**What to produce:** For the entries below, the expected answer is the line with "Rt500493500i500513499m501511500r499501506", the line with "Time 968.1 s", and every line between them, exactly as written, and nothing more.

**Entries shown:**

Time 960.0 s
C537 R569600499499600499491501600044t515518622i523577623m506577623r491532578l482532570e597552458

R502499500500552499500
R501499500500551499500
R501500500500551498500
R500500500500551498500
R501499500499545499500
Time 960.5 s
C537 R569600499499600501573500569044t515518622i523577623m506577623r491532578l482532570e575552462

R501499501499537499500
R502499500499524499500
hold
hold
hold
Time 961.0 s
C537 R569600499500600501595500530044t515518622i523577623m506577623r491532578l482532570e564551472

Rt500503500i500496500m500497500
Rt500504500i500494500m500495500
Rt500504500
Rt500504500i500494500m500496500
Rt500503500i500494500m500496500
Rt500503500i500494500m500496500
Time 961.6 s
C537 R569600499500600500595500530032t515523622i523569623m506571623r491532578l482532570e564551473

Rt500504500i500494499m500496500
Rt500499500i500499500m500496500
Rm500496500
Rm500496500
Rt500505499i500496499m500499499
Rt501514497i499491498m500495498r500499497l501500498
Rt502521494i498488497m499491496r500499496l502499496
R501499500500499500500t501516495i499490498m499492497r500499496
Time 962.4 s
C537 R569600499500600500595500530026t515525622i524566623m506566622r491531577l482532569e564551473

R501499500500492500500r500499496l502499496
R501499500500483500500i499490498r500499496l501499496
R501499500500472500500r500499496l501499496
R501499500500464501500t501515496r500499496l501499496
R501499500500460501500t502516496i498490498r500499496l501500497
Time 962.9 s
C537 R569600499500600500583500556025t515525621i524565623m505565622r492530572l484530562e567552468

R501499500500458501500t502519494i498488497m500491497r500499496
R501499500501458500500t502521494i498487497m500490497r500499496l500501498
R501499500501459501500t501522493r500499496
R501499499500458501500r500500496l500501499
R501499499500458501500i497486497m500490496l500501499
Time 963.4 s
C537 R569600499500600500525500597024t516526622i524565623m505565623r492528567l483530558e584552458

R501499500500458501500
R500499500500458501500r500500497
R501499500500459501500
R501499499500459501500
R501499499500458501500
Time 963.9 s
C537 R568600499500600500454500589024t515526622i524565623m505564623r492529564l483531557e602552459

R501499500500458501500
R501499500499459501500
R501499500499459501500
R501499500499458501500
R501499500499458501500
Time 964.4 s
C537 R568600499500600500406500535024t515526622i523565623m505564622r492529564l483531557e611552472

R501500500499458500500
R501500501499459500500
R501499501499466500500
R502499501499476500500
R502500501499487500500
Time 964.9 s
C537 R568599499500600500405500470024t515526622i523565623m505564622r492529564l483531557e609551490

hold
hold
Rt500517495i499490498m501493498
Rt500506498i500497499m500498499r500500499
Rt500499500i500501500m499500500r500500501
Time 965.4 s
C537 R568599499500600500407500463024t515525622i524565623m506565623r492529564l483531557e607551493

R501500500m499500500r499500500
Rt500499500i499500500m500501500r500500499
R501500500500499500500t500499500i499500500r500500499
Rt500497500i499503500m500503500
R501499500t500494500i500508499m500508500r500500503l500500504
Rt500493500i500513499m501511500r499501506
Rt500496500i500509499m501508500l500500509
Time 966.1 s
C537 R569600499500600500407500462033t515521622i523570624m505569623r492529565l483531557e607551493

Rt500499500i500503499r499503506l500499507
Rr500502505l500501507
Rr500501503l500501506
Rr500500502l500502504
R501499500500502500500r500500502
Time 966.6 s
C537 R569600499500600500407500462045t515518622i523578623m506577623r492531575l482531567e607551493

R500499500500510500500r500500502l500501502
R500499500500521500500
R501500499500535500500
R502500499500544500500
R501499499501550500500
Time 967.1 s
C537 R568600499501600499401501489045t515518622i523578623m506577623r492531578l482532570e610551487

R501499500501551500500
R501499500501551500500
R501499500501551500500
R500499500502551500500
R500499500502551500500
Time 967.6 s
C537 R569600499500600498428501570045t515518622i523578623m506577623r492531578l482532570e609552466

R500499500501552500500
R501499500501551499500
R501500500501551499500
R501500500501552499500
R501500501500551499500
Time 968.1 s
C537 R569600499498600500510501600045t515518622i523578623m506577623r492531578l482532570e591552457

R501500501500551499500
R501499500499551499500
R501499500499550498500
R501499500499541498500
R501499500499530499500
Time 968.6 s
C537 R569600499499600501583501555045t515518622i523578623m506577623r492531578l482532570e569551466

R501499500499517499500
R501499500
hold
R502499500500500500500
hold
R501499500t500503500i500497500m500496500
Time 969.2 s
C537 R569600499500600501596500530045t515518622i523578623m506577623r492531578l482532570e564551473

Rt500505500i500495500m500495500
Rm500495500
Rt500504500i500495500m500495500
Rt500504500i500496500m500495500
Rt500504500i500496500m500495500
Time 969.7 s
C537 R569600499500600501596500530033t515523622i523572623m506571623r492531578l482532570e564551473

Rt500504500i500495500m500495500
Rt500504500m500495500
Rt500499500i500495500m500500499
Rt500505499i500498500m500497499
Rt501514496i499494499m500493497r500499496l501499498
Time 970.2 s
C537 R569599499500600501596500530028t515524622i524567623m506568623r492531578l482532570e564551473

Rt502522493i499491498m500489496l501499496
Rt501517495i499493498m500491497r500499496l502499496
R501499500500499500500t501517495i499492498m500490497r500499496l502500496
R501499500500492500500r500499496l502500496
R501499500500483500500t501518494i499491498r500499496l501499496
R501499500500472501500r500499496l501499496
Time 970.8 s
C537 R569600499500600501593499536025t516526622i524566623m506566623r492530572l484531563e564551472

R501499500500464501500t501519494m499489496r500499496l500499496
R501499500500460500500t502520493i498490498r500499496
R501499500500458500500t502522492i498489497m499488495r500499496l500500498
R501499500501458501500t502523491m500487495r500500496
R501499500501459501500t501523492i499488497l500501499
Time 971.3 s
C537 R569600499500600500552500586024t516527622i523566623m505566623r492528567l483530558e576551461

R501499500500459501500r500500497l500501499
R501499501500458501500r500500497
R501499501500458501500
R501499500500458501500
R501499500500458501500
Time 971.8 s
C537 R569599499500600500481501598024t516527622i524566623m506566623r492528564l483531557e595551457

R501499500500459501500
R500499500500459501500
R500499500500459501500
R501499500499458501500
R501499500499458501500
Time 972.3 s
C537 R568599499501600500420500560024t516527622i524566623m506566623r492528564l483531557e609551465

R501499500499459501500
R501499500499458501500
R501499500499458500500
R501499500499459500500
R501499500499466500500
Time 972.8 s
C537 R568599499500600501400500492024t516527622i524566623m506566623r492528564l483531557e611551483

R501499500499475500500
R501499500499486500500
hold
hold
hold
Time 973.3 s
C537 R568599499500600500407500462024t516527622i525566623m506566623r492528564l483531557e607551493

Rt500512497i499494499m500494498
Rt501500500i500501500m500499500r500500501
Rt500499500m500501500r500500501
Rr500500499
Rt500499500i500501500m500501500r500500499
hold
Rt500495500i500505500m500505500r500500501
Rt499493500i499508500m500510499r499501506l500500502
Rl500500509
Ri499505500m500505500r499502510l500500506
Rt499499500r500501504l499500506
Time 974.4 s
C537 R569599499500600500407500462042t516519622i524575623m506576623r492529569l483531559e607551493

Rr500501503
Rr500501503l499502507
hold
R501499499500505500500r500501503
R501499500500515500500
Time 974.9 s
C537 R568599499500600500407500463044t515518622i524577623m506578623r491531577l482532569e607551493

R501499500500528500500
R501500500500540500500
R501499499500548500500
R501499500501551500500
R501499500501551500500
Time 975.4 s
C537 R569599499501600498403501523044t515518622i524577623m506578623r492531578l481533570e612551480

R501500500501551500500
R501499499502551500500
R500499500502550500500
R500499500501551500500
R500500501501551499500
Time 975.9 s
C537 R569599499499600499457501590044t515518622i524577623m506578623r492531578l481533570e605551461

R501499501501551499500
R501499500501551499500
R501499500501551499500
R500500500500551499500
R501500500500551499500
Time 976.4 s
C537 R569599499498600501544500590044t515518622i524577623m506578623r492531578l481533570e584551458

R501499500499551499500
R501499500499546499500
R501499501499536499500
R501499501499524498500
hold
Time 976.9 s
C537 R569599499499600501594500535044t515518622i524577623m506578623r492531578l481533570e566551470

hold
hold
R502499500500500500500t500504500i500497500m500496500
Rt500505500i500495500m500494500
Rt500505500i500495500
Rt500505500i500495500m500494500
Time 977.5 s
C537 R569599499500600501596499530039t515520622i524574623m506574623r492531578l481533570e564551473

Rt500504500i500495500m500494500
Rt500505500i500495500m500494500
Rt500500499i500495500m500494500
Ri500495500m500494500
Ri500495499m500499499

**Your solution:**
Rt500493500i500513499m501511500r499501506
Rt500496500i500509499m501508500l500500509
Time 966.1 s
C537 R569600499500600500407500462033t515521622i523570624m505569623r492529565l483531557e607551493

Rt500499500i500503499r499503506l500499507
Rr500502505l500501507
Rr500501503l500501506
Rr500500502l500502504
R501499500500502500500r500500502
Time 966.6 s
C537 R569600499500600500407500462045t515518622i523578623m506577623r492531575l482531567e607551493

R500499500500510500500r500500502l500501502
R500499500500521500500
R501500499500535500500
R502500499500544500500
R501499499501550500500
Time 967.1 s
C537 R568600499501600499401501489045t515518622i523578623m506577623r492531578l482532570e610551487

R501499500501551500500
R501499500501551500500
R501499500501551500500
R500499500502551500500
R500499500502551500500
Time 967.6 s
C537 R569600499500600498428501570045t515518622i523578623m506577623r492531578l482532570e609552466

R500499500501552500500
R501499500501551499500
R501500500501551499500
R501500500501552499500
R501500501500551499500
Time 968.1 s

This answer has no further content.